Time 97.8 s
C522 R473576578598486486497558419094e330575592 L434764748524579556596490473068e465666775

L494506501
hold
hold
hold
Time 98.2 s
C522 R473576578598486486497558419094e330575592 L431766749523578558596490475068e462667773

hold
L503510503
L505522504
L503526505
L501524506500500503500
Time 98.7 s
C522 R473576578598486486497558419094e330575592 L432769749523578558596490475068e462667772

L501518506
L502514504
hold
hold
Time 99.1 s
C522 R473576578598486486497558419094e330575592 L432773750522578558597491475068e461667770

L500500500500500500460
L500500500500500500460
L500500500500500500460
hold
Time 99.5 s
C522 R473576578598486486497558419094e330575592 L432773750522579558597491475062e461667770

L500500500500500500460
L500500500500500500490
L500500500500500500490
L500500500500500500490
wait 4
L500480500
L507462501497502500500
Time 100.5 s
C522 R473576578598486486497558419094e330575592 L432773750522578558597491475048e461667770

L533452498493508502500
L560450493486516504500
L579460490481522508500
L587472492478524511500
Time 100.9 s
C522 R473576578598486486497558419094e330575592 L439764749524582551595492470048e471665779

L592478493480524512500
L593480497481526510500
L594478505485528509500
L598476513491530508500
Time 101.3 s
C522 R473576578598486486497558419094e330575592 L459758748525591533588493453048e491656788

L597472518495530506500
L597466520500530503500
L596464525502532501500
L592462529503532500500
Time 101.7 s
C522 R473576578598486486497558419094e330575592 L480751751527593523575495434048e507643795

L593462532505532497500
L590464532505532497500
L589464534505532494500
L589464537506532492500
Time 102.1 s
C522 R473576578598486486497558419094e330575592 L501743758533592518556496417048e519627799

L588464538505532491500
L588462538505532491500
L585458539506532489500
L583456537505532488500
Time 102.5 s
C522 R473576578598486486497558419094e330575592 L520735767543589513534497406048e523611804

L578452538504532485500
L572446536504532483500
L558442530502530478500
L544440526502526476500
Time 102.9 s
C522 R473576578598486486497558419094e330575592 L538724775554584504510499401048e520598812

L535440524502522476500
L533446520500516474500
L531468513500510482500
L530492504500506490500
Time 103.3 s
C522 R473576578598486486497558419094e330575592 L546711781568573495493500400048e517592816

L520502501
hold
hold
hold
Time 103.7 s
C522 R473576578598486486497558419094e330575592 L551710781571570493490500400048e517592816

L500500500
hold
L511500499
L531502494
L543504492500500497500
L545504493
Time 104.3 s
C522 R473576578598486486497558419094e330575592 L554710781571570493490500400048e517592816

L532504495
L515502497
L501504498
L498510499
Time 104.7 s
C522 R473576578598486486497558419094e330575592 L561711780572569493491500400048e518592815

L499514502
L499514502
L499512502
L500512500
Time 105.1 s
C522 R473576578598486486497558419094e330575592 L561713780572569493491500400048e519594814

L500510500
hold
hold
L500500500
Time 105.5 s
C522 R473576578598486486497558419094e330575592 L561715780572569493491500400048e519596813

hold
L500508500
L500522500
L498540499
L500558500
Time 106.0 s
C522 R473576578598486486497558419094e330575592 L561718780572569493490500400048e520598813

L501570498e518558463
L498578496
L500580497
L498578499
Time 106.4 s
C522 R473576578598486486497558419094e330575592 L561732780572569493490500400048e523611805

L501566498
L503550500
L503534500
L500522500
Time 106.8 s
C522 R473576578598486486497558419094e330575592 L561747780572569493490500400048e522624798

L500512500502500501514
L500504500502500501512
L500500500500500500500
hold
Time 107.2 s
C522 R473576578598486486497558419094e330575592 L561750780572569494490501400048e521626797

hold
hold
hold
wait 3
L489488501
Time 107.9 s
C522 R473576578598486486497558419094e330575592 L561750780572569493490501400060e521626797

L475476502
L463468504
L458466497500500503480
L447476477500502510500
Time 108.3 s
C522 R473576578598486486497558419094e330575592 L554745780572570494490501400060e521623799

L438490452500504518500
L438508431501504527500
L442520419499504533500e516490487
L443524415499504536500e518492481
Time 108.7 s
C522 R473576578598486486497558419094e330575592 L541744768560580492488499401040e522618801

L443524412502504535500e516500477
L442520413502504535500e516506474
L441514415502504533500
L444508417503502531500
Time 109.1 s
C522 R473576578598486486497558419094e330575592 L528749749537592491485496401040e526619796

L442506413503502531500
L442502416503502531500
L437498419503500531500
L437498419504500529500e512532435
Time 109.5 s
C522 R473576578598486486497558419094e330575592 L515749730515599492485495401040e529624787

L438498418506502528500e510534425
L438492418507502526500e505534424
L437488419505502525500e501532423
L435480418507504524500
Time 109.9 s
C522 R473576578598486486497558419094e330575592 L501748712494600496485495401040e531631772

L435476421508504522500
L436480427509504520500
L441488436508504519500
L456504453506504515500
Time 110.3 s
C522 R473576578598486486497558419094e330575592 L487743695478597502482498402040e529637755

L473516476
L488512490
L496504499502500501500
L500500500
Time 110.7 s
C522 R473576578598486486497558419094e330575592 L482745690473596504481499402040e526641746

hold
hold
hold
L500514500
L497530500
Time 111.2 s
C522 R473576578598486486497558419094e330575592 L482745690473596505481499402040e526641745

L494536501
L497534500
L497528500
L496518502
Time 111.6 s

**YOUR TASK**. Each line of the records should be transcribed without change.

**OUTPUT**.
Time 97.8 s
C522 R473576578598486486497558419094e330575592 L434764748524579556596490473068e465666775

L494506501
hold
hold
hold
Time 98.2 s
C522 R473576578598486486497558419094e330575592 L431766749523578558596490475068e462667773

hold
L503510503
L505522504
L503526505
L501524506500500503500
Time 98.7 s
C522 R473576578598486486497558419094e330575592 L432769749523578558596490475068e462667772

L501518506
L502514504
hold
hold
Time 99.1 s
C522 R473576578598486486497558419094e330575592 L432773750522578558597491475068e461667770

L500500500500500500460
L500500500500500500460
L500500500500500500460
hold
Time 99.5 s
C522 R473576578598486486497558419094e330575592 L432773750522579558597491475062e461667770

L500500500500500500460
L500500500500500500490
L500500500500500500490
L500500500500500500490
wait 4
L500480500
L507462501497502500500
Time 100.5 s
C522 R473576578598486486497558419094e330575592 L432773750522578558597491475048e461667770

L533452498493508502500
L560450493486516504500
L579460490481522508500
L587472492478524511500
Time 100.9 s
C522 R473576578598486486497558419094e330575592 L439764749524582551595492470048e471665779

L592478493480524512500
L593480497481526510500
L594478505485528509500
L598476513491530508500
Time 101.3 s
C522 R473576578598486486497558419094e330575592 L459758748525591533588493453048e491656788

L597472518495530506500
L597466520500530503500
L596464525502532501500
L592462529503532500500
Time 101.7 s
C522 R473576578598486486497558419094e330575592 L480751751527593523575495434048e507643795

L593462532505532497500
L590464532505532497500
L589464534505532494500
L589464537506532492500
Time 102.1 s
C522 R473576578598486486497558419094e330575592 L501743758533592518556496417048e519627799

L588464538505532491500
L588462538505532491500
L585458539506532489500
L583456537505532488500
Time 102.5 s
C522 R473576578598486486497558419094e330575592 L520735767543589513534497406048e523611804

L578452538504532485500
L572446536504532483500
L558442530502530478500
L544440526502526476500
Time 102.9 s
C522 R473576578598486486497558419094e330575592 L538724775554584504510499401048e520598812

L535440524502522476500
L533446520500516474500
L531468513500510482500
L530492504500506490500
Time 103.3 s
C522 R473576578598486486497558419094e330575592 L546711781568573495493500400048e517592816

L520502501
hold
hold
hold
Time 103.7 s
C522 R473576578598486486497558419094e330575592 L551710781571570493490500400048e517592816

L500500500
hold
L511500499
L531502494
L543504492500500497500
L545504493
Time 104.3 s
C522 R473576578598486486497558419094e330575592 L554710781571570493490500400048e517592816

L532504495
L515502497
L501504498
L498510499
Time 104.7 s
C522 R473576578598486486497558419094e330575592 L561711780572569493491500400048e518592815

L499514502
L499514502
L499512502
L500512500
Time 105.1 s
C522 R473576578598486486497558419094e330575592 L561713780572569493491500400048e519594814

L500510500
hold
hold
L500500500
Time 105.5 s
C522 R473576578598486486497558419094e330575592 L561715780572569493491500400048e519596813

hold
L500508500
L500522500
L498540499
L500558500
Time 106.0 s
C522 R473576578598486486497558419094e330575592 L561718780572569493490500400048e520598813

L501570498e518558463
L498578496
L500580497
L498578499
Time 106.4 s
C522 R473576578598486486497558419094e330575592 L561732780572569493490500400048e523611805

L501566498
L503550500
L503534500
L500522500
Time 106.8 s
C522 R473576578598486486497558419094e330575592 L561747780572569493490500400048e522624798

L500512500502500501514
L500504500502500501512
L500500500500500500500
hold
Time 107.2 s
C522 R473576578598486486497558419094e330575592 L561750780572569494490501400048e521626797

hold
hold
hold
wait 3
L489488501
Time 107.9 s
C522 R473576578598486486497558419094e330575592 L561750780572569493490501400060e521626797

L475476502
L463468504
L458466497500500503480
L447476477500502510500
Time 108.3 s
C522 R473576578598486486497558419094e330575592 L554745780572570494490501400060e521623799

L438490452500504518500
L438508431501504527500
L442520419499504533500e516490487
L443524415499504536500e518492481
Time 108.7 s
C522 R473576578598486486497558419094e330575592 L541744768560580492488499401040e522618801

L443524412502504535500e516500477
L442520413502504535500e516506474
L441514415502504533500
L444508417503502531500
Time 109.1 s
C522 R473576578598486486497558419094e330575592 L528749749537592491485496401040e526619796

L442506413503502531500
L442502416503502531500
L437498419503500531500
L437498419504500529500e512532435
Time 109.5 s
C522 R473576578598486486497558419094e330575592 L515749730515599492485495401040e529624787

L438498418506502528500e510534425
L438492418507502526500e505534424
L437488419505502525500e501532423
L435480418507504524500
Time 109.9 s
C522 R473576578598486486497558419094e330575592 L501748712494600496485495401040e531631772

L435476421508504522500
L436480427509504520500
L441488436508504519500
L456504453506504515500
Time 110.3 s
C522 R473576578598486486497558419094e330575592 L487743695478597502482498402040e529637755

L473516476
L488512490
L496504499502500501500
L500500500
Time 110.7 s
C522 R473576578598486486497558419094e330575592 L482745690473596504481499402040e526641746

hold
hold
hold
L500514500
L497530500
Time 111.2 s
C522 R473576578598486486497558419094e330575592 L482745690473596505481499402040e526641745

L494536501
L497534500
L497528500
L496518502
Time 111.6 s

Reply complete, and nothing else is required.